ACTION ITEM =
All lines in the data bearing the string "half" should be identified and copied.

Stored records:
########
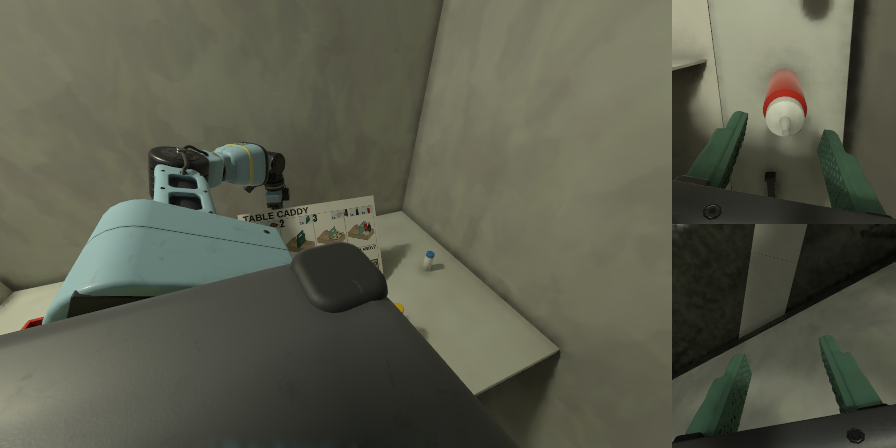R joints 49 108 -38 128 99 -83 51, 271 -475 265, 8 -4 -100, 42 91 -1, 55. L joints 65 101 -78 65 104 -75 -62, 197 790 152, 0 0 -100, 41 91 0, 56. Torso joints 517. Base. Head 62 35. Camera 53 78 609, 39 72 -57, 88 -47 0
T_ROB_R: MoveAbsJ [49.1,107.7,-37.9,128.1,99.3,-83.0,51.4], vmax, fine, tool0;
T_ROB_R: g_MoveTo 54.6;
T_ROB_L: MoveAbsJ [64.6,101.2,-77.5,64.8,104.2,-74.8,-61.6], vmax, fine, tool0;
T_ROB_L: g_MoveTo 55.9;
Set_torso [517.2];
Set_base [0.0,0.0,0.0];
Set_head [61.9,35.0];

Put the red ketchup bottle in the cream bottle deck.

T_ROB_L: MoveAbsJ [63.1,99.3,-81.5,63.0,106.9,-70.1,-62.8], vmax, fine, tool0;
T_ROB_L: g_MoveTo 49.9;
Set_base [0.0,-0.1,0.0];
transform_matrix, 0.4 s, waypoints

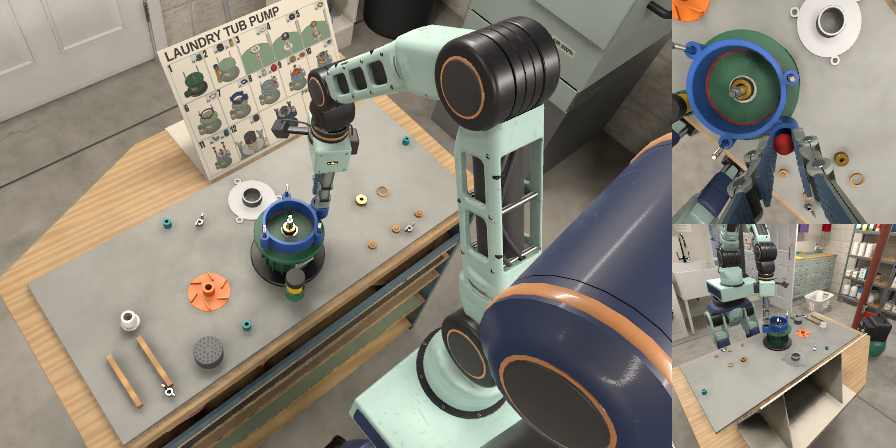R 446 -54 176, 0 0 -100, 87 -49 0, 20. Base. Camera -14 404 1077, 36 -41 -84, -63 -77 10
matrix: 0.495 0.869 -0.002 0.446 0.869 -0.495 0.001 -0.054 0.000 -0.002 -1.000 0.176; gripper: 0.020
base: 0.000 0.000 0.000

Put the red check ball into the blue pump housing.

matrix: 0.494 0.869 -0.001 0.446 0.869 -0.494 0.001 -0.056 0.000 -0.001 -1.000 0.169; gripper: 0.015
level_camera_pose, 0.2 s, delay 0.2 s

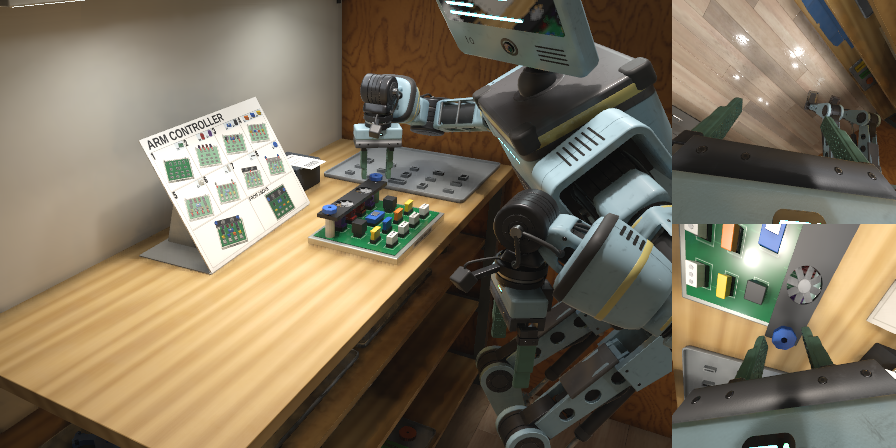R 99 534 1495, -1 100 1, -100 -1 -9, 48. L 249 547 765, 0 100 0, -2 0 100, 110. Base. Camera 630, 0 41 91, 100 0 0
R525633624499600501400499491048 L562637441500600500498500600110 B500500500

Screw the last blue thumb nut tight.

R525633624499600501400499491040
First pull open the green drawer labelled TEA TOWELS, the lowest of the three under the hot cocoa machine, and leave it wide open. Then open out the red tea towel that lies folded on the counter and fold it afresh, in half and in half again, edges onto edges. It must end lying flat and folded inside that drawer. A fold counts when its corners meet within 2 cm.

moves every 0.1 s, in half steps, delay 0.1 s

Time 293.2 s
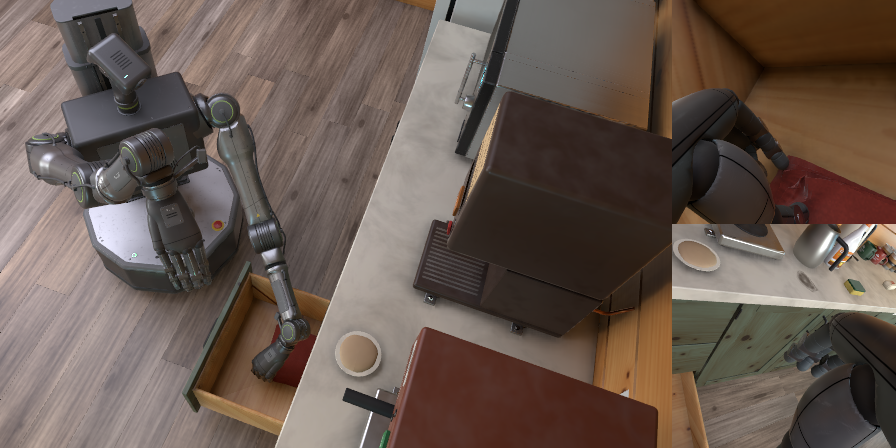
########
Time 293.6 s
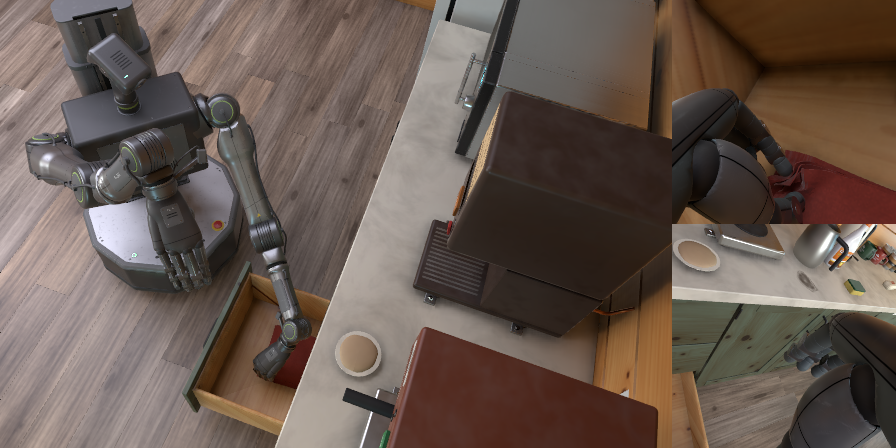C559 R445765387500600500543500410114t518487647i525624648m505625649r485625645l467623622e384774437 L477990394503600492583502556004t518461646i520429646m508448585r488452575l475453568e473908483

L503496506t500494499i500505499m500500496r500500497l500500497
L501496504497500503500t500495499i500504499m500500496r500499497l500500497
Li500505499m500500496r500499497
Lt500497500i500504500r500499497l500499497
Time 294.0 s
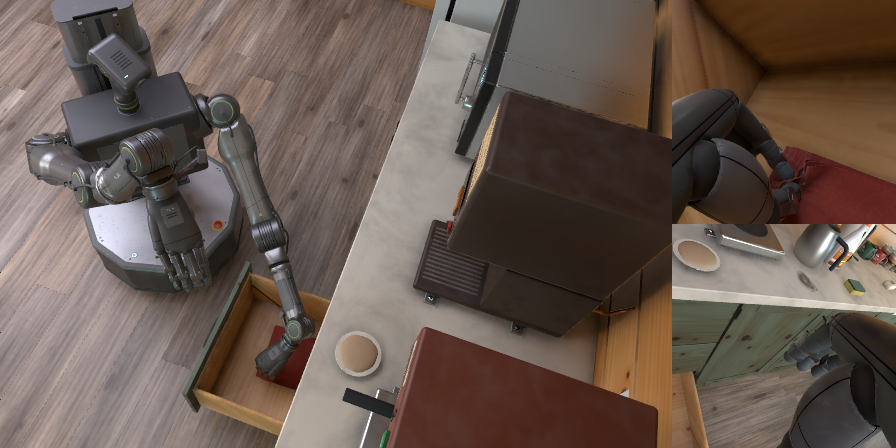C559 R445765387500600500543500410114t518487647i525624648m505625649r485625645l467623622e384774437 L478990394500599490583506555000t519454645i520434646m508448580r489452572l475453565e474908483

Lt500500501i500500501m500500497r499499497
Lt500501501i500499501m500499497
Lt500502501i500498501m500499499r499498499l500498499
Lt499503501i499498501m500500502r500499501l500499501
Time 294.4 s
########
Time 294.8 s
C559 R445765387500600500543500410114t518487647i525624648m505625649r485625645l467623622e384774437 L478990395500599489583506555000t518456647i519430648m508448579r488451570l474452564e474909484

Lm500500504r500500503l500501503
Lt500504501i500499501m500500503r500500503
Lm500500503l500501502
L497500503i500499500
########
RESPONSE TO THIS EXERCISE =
First pull open the green drawer labelled TEA TOWELS, the lowest of the three under the hot cocoa machine, and leave it wide open. Then open out the red tea towel that lies folded on the counter and fold it afresh, in half and in half again, edges onto edges. It must end lying flat and folded inside that drawer. A fold counts when its corners meet within 2 cm.
moves every 0.1 s, in half steps, delay 0.1 s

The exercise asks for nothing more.